So to do that pre-java 15 you would remove the final from your class and write the subclass.
public class Airport {
private List<String> peopleBooked;
public Airport() {
this.peopleBooked = new ArrayList<>();
}
public void bookPerson(String name) {
this.peopleBooked.add(name);
}
public void bookPeople(String... names) {
for (String name : names) {
this.bookPerson(name);
}
}
public int peopleBooked() {
return this.peopleBooked.size();
}
}
public final class PrintingAirport extends Airport {
#Override
public void bookPerson(String name) {
System.out.println(name);
super.bookPerson(name);
}
}
At which point we run into one of the most basic issues with inheritance - there are tons of ways to "break encapsulation". Because the bookPeople method in Airport happens to call this.bookPerson internally, our PrintingAirport class works as designed, because its new bookPerson method will end up being called once for every person.
But if the Airport class were changed to this,
public class Airport {
private List<String> peopleBooked;
public Airport() {
this.peopleBooked = new ArrayList<>();
}
public void bookPerson(String name) {
this.peopleBooked.add(name);
}
public void bookPeople(String... names) {
for (String name : names) {
this.peopleBooked.add(name);
}
}
public int peopleBooked() {
return this.peopleBooked.size();
}
}
then the PrintingAirport subclass won't behave correctly unless it also overrided bookPeople. Make the reverse change and it won't behave correctly unless it didn't override bookPeople.
This isn't the end of the world or anything, its just something that needs to be considered and documented - "how do you extend this class and what are you allowed to override", but when you have a public class open to extension anyone can extend it.
If you skip documenting how to subclass or don't document enough its easy to end up in a situation where code you don't control that uses your library or module can depend on a small detail of a superclass that you are now stuck with.

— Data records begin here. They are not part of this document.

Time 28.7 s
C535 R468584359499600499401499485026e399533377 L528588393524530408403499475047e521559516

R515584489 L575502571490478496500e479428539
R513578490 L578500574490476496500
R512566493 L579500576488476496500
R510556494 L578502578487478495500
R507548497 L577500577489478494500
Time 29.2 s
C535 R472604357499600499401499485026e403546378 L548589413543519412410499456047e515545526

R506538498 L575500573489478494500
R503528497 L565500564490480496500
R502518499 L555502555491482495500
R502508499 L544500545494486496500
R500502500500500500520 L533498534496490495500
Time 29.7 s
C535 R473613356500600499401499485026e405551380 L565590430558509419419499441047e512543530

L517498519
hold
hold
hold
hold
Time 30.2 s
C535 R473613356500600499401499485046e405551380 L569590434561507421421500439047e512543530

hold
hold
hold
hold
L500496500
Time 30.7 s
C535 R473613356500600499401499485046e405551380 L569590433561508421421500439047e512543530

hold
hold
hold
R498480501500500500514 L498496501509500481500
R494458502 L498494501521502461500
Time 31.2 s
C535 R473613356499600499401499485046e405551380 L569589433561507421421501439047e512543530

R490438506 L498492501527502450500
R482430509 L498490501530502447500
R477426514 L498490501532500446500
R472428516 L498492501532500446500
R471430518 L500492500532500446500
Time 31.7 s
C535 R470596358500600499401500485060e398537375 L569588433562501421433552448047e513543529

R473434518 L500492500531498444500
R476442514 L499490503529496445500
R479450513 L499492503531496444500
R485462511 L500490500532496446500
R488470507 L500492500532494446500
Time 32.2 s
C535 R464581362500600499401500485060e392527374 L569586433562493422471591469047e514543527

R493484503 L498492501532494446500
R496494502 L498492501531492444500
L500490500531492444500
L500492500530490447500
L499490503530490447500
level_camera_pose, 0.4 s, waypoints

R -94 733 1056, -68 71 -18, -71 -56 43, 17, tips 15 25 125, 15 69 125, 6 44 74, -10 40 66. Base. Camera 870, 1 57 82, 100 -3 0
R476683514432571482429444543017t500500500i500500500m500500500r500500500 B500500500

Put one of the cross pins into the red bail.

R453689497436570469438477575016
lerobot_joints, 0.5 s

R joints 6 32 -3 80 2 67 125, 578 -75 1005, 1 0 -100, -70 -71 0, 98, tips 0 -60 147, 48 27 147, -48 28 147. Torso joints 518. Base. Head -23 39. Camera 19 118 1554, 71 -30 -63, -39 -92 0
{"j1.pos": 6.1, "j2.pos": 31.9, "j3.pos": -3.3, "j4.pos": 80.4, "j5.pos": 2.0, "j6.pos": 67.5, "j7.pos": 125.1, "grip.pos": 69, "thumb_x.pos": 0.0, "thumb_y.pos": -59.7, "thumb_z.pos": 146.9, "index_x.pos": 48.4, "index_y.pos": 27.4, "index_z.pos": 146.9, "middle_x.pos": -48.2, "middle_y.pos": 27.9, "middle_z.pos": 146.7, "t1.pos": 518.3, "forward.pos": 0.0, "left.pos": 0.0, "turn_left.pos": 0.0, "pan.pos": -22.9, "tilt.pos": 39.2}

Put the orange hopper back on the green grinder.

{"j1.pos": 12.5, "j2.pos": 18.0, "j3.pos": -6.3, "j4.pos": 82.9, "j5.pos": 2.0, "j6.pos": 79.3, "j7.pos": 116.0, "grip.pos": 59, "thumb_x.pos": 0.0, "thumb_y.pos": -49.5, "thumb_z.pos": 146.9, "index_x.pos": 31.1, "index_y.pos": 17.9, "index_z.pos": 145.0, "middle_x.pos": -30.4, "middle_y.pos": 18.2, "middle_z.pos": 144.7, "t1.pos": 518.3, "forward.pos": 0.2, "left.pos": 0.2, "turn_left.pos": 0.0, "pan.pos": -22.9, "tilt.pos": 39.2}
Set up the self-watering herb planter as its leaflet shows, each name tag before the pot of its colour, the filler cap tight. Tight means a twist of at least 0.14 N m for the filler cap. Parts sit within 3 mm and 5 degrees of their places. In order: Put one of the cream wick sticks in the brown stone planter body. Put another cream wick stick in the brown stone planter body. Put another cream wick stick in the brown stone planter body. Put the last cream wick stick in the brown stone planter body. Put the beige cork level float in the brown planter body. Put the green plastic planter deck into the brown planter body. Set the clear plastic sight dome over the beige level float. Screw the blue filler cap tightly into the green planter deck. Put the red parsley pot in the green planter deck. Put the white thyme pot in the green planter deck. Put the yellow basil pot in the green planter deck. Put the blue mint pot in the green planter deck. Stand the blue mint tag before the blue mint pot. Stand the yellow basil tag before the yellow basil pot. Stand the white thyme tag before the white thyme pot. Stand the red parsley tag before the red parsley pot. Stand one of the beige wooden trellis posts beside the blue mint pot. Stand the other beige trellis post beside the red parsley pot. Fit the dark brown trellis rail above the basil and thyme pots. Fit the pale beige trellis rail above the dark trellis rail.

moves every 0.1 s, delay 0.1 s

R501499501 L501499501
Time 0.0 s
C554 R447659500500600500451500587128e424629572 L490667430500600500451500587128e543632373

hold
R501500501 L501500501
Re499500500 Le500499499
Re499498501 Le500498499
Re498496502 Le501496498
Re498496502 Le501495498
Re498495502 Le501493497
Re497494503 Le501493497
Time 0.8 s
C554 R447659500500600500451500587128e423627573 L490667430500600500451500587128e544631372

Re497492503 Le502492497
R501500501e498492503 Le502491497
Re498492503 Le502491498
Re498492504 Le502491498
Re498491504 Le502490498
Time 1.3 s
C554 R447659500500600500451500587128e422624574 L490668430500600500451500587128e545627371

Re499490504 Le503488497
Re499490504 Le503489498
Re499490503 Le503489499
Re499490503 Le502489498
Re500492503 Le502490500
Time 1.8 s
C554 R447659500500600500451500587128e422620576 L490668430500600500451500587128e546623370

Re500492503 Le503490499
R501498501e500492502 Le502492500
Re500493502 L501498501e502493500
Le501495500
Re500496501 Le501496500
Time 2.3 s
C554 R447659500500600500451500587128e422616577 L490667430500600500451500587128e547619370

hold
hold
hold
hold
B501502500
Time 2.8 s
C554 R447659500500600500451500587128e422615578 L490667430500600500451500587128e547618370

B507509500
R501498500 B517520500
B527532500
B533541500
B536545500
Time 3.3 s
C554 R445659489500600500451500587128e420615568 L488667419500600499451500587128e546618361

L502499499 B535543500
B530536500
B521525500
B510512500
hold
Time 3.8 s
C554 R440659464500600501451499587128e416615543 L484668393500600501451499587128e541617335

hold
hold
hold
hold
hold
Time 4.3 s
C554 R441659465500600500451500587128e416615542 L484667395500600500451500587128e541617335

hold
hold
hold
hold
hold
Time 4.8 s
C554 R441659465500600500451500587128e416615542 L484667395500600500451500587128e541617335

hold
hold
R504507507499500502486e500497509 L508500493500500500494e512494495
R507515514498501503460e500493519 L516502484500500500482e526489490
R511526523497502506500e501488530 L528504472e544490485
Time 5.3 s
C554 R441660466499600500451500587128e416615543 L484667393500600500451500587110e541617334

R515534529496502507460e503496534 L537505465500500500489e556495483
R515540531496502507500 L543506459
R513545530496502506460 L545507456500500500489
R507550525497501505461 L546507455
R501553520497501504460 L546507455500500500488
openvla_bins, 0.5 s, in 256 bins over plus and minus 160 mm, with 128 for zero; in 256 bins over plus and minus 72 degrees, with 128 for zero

Sealed classes let you side step this by opening your superclass up to extension only for the classes you want to.
public sealed class Airport permits PrintingAirport {
// ...
}
And now you don't need to document anything to outside consumers, just yourself.
So how do interfaces fit in to this? Well, lets say you did think ahead and you have the system where you are adding features via composition.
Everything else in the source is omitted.